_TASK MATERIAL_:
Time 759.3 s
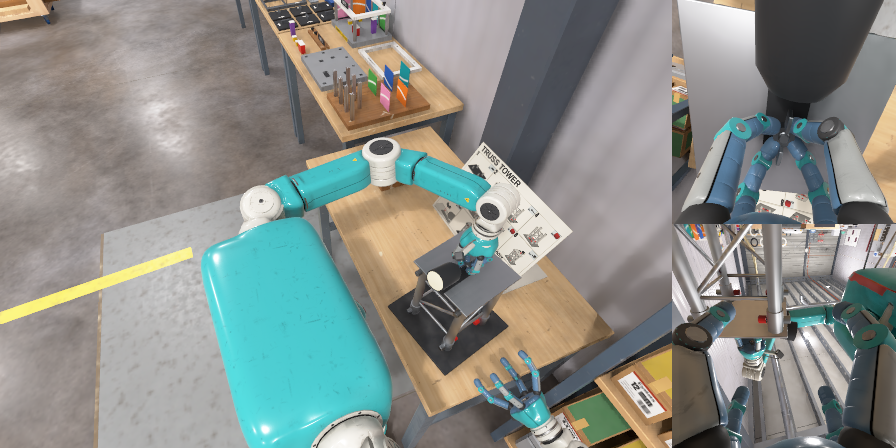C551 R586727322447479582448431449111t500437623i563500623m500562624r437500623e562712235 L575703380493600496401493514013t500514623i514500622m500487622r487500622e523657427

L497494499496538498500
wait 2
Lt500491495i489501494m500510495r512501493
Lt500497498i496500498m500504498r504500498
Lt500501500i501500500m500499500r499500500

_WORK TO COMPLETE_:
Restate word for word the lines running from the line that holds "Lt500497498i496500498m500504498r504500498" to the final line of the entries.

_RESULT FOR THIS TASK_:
Lt500497498i496500498m500504498r504500498
Lt500501500i501500500m500499500r499500500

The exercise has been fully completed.